Pipe Flanges and Fluid Systems
In pipeline and fluid transfer applications, flange bolts provide a consistent seal load across the gasket surface, which is critical for maintaining leak-free connections under pressure. The wider bearing surface helps achieve uniform pressure distribution around the flange face, reducing the chance of uneven gasket compression that leads to seepage. This makes flange bolts well-suited for industrial fluid systems, hydraulic manifolds, and process equipment where connection stability directly affects system performance.
When to Choose a Hex Bolt Over a Flange Bolt
Despite the advantages flange bolts offer in vibration and surface protection, hex bolts are the better choice in several specific scenarios. Flange bolts are not produced in as many diameters, lengths, and thread configurations as hex bolts, so when a large size range is required, the hex bolt gives you more options. Structural bolting governed by ASTM A325 or A490 specifications explicitly requires hex head bolts paired with hardened washers, making substitution with flange bolts non-compliant regardless of the strength grade. When a joint requires a hardened washer for a specific load-spreading application, or when cost is a primary concern for high-volume non-critical assemblies, the hex bolt paired with a standard flat washer remains the practical and cost-effective choice.
When to Choose a Flange Bolt Over a Hex Bolt
Flange bolts outperform hex bolts in several well-defined scenarios that come up regularly in OEM and industrial production. In high-vibration environments where self-locking is needed without adding locking hardware to the BOM, serrated flange bolts are the right fastener because they maintain grip through mechanical engagement rather than depending on a separate component. In soft or thin base materials like aluminum or thin sheet metal, the flange eliminates the surface damage that a standard hex head can cause under torque, making it a better fit for any assembly where the joint material is susceptible to compression.

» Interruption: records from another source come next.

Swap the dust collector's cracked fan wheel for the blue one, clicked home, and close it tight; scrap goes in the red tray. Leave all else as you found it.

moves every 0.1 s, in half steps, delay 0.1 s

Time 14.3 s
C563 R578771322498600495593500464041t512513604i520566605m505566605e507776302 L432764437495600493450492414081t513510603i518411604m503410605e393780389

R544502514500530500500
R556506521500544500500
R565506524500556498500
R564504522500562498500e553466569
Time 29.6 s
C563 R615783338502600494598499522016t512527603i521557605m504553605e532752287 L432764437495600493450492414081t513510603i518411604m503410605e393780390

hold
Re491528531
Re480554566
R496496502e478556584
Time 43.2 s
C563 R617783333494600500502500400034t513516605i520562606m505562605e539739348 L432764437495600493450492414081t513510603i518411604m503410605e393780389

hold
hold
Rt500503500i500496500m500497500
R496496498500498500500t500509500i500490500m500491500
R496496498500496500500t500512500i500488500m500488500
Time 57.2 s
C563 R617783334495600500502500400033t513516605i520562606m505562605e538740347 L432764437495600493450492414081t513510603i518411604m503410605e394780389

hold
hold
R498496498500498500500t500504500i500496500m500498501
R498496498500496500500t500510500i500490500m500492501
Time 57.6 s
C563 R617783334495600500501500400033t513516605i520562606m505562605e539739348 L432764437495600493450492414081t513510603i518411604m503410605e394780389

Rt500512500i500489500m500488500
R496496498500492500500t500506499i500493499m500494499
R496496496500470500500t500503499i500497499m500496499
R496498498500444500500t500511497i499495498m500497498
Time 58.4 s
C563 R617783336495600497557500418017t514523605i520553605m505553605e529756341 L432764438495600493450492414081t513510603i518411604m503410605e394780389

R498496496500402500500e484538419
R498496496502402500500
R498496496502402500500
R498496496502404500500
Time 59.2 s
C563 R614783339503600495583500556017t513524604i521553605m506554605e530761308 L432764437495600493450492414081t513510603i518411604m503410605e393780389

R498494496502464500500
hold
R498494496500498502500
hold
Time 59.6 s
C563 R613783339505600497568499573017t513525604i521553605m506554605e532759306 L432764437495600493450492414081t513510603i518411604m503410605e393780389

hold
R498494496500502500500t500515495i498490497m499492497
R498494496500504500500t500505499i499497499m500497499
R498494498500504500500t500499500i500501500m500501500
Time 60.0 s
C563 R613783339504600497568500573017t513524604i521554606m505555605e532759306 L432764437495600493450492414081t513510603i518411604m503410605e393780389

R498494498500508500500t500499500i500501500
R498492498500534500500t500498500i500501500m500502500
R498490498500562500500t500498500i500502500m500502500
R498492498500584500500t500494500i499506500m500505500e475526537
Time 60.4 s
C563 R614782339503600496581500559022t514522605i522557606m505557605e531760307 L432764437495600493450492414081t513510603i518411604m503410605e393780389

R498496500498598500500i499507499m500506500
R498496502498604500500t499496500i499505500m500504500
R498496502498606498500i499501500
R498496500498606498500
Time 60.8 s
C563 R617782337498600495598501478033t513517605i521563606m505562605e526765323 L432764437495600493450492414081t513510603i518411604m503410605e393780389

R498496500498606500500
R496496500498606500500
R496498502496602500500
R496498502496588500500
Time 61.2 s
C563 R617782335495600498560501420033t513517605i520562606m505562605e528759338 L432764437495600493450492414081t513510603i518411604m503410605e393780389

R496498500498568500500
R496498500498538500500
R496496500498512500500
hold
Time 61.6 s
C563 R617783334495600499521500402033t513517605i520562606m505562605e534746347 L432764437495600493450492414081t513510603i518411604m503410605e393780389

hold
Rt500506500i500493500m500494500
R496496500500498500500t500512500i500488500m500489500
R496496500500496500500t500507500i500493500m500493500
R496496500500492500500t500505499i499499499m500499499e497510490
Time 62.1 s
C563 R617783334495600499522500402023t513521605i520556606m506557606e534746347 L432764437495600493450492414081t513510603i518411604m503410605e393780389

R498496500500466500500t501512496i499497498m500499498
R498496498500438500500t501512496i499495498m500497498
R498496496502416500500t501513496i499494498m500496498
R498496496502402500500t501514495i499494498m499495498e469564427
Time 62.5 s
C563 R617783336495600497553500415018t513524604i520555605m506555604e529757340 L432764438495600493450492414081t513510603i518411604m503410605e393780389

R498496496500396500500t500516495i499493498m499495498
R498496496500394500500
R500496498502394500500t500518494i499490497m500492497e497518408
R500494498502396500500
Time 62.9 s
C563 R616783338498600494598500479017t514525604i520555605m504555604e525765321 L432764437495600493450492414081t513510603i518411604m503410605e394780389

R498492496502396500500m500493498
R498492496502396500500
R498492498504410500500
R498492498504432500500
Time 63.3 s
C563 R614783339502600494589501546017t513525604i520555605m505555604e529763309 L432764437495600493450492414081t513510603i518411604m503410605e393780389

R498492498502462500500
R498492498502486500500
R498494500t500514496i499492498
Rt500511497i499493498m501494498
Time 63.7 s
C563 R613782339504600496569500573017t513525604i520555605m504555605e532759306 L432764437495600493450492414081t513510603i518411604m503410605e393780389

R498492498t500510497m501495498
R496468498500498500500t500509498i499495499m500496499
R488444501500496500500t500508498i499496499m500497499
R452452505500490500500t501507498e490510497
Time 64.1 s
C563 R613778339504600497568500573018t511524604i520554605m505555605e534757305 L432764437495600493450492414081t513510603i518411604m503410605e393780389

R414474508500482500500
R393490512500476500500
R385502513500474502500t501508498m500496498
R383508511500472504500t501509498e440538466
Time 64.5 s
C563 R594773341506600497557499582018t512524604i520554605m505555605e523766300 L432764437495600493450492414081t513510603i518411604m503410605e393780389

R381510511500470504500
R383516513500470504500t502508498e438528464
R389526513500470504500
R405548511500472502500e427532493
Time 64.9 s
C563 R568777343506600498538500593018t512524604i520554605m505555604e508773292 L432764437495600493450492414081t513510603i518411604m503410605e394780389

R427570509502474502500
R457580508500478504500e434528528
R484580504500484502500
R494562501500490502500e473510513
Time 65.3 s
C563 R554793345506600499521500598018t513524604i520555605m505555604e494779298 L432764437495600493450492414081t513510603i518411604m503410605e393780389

On automated production lines where reducing part count and cycle time directly affect cost, the single-component nature of the flange bolt delivers real efficiency gains, and for higher-strength metric grades such as 10.9 and 12.9 where consistent preload is critical, the improved torque-to-clamp relationship of a fixed flange improves joint reliability across the assembly.
Flange Bolt and Hex Bolt Materials and Coatings
Both bolt types are available in similar material grades and surface treatments, and the right combination depends on your operating environment and load requirements. Carbon steel is the most common base material, available in Grade 5 and Grade 8 for inch fasteners and 8.8, 10.9, and 12.9 for metric fasteners, covering the majority of industrial and OEM applications. Stainless steel is the choice where corrosion resistance is the primary concern, while alloy steel is used in high-strength applications where tensile requirements exceed standard carbon steel grades. Common coating options include zinc plating for general indoor and mild outdoor service, hot-dip galvanizing for heavy outdoor or moisture-exposed environments, and mechanical zinc for applications requiring uniform coating thickness on threaded fasteners. BoltCraft can supply both fastener types in custom material and coating combinations tailored to your OEM program specifications.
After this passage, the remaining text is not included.